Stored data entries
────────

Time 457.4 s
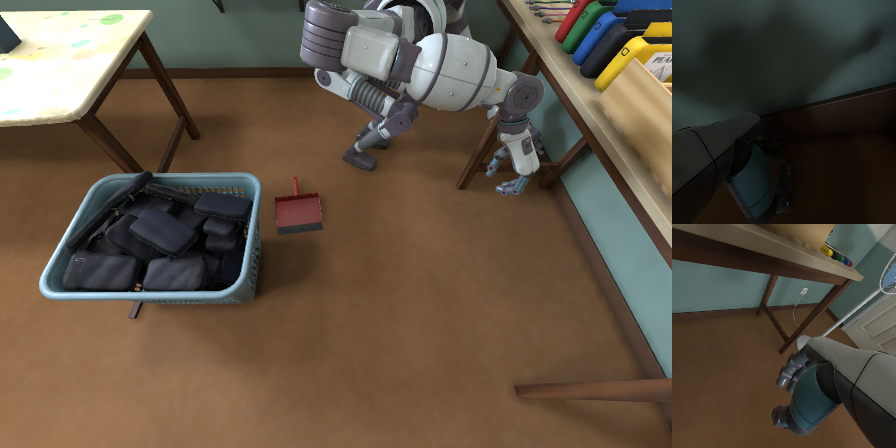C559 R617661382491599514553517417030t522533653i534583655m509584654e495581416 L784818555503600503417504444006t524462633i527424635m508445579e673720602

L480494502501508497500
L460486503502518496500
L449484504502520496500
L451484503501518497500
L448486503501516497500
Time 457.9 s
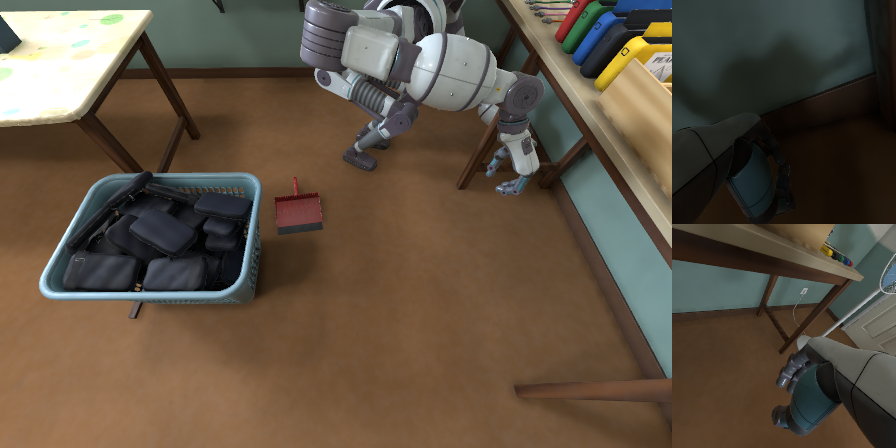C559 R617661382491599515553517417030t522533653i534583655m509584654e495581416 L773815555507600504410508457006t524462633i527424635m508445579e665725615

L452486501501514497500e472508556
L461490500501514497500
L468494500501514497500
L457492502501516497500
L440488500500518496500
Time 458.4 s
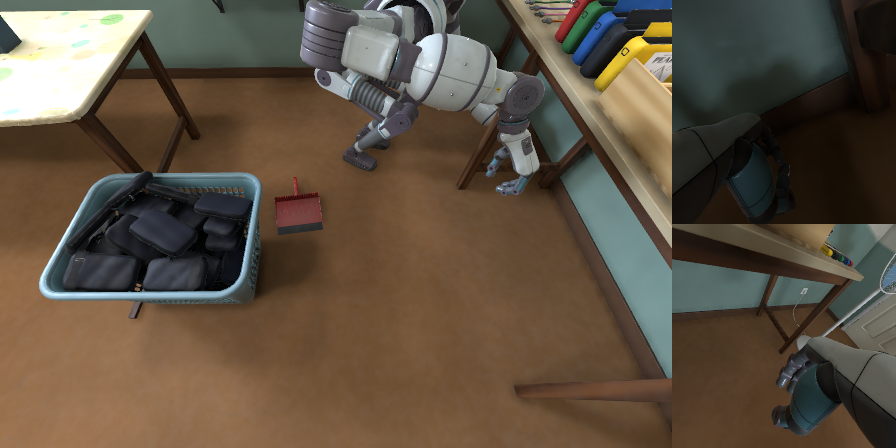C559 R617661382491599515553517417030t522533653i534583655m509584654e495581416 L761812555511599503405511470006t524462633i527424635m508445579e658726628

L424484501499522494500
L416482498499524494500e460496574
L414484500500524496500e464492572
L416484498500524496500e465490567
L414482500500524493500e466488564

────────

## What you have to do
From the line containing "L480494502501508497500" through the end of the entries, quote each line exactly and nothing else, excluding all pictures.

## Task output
L480494502501508497500
L460486503502518496500
L449484504502520496500
L451484503501518497500
L448486503501516497500
Time 457.9 s
C559 R617661382491599515553517417030t522533653i534583655m509584654e495581416 L773815555507600504410508457006t524462633i527424635m508445579e665725615

L452486501501514497500e472508556
L461490500501514497500
L468494500501514497500
L457492502501516497500
L440488500500518496500
Time 458.4 s
C559 R617661382491599515553517417030t522533653i534583655m509584654e495581416 L761812555511599503405511470006t524462633i527424635m508445579e658726628

L424484501499522494500
L416482498499524494500e460496574
L414484500500524496500e464492572
L416484498500524496500e465490567
L414482500500524493500e466488564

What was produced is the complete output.